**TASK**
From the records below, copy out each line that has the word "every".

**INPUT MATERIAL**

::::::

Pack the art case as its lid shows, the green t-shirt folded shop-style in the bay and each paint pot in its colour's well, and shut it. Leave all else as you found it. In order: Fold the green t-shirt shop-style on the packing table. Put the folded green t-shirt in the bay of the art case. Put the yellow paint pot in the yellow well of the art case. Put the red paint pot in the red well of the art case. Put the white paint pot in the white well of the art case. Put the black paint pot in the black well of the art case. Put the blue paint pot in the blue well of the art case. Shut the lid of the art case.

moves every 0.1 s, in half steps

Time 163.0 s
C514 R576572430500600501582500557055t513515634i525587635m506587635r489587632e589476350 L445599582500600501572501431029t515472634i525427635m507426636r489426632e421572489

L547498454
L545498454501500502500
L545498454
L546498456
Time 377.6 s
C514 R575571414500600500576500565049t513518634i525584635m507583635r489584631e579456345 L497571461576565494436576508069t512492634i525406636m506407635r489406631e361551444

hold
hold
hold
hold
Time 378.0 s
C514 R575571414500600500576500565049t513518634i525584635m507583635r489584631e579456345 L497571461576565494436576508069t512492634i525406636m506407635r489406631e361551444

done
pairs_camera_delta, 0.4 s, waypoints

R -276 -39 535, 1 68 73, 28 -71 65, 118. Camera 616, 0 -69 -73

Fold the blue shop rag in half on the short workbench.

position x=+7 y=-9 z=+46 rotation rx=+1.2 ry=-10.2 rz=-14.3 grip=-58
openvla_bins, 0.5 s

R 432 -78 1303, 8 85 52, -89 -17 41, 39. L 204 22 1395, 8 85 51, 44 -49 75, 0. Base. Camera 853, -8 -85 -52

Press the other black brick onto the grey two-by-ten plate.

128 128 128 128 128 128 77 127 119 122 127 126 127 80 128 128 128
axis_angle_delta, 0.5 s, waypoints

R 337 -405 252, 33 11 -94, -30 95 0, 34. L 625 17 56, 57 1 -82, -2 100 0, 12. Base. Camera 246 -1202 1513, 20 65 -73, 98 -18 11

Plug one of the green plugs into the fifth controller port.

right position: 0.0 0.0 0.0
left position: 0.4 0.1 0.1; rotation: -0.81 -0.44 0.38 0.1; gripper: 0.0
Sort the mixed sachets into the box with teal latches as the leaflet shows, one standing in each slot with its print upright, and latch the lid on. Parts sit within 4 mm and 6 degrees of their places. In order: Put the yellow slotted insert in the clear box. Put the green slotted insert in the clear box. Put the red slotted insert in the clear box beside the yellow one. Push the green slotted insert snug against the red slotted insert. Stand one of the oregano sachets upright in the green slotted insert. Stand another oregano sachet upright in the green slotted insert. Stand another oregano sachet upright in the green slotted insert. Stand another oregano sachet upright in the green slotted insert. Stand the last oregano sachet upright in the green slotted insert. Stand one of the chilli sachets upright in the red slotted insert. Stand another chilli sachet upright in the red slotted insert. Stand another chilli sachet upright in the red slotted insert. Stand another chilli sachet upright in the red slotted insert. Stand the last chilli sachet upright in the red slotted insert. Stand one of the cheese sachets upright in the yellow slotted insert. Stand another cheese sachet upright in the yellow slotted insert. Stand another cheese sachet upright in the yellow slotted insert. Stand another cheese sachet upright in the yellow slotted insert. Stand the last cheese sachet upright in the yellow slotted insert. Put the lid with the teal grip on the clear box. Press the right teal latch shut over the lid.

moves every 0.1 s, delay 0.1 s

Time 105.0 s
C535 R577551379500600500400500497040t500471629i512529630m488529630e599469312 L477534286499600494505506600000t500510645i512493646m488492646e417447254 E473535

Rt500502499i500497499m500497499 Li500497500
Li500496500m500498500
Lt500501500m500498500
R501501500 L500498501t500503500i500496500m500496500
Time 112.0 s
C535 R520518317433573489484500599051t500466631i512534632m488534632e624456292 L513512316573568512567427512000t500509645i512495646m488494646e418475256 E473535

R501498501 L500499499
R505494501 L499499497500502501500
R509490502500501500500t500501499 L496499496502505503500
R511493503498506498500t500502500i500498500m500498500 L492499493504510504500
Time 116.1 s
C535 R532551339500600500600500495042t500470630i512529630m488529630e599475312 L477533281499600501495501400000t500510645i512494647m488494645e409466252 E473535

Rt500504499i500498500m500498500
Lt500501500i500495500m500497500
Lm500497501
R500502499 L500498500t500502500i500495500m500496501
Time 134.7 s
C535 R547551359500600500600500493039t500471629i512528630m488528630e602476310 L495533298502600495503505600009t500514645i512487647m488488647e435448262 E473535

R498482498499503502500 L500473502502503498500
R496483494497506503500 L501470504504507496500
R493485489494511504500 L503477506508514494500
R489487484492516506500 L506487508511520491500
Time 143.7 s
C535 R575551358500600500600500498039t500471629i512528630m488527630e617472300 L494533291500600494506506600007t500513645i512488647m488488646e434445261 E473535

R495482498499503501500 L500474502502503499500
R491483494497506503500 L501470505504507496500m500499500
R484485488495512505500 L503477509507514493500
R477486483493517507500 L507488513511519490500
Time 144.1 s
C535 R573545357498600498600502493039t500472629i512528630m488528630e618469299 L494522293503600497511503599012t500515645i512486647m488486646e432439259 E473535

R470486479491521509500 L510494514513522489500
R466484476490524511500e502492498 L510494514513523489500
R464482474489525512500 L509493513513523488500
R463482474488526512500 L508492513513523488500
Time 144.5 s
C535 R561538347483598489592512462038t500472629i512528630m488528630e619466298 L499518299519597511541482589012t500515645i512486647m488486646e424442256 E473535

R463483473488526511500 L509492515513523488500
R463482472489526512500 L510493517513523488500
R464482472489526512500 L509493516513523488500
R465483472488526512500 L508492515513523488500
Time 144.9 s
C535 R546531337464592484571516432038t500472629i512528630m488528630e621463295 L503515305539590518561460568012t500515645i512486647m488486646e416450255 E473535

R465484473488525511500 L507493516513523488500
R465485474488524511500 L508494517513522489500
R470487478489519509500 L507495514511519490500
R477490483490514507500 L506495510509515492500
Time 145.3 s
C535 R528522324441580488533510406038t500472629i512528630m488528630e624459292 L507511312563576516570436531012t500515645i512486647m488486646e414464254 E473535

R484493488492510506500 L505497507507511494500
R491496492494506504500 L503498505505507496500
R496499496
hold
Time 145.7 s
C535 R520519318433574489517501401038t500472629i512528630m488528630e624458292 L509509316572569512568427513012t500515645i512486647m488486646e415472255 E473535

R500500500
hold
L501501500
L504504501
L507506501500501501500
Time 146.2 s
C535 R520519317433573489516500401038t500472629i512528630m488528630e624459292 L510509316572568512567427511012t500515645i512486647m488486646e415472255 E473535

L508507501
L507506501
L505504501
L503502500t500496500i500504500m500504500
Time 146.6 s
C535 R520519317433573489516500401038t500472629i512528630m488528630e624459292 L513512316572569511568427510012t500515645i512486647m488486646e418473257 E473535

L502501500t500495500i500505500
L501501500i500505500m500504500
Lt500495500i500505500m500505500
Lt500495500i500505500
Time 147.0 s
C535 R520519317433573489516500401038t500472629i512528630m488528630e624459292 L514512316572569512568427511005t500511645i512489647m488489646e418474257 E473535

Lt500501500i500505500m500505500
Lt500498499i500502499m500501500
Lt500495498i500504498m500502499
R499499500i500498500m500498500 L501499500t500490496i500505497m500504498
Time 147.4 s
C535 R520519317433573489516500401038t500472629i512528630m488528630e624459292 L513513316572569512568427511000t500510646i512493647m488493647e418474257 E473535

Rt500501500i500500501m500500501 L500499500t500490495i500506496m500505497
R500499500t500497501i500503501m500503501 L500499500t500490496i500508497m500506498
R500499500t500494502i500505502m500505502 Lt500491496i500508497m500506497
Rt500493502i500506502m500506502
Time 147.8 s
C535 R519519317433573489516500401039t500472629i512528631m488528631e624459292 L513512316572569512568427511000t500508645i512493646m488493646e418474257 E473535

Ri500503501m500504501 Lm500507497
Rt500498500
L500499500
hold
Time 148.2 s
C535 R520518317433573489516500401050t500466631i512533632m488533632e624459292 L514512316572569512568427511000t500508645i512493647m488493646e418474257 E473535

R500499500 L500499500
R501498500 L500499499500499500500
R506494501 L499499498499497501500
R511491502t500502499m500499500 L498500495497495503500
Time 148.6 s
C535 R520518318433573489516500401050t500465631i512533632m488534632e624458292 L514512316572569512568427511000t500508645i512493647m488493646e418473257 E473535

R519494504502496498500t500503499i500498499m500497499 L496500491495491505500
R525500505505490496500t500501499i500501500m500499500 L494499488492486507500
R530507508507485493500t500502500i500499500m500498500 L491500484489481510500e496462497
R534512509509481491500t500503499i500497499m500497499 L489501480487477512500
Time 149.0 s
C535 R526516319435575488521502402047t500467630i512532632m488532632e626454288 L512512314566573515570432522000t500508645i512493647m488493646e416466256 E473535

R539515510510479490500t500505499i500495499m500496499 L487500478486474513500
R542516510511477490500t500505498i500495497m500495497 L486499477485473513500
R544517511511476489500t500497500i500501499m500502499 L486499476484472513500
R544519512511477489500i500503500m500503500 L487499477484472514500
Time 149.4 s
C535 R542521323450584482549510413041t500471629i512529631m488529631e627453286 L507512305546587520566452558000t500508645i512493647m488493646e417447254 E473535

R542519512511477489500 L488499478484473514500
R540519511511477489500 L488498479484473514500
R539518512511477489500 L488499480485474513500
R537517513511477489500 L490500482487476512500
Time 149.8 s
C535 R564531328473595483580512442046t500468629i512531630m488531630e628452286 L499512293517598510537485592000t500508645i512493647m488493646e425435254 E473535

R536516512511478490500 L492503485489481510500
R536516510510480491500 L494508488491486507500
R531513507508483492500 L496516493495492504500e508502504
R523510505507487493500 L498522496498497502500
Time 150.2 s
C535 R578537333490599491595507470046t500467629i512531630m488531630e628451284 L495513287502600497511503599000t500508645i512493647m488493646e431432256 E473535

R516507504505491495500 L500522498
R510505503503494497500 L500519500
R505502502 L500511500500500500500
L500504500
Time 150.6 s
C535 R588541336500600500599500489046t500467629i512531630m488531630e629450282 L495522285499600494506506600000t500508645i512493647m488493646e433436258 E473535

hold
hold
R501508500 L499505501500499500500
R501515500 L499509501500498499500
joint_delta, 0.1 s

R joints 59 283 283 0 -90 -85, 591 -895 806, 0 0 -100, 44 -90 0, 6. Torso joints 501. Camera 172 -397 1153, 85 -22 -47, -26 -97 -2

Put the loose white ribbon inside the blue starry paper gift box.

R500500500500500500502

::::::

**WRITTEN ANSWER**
moves every 0.1 s, in half steps
moves every 0.1 s, delay 0.1 s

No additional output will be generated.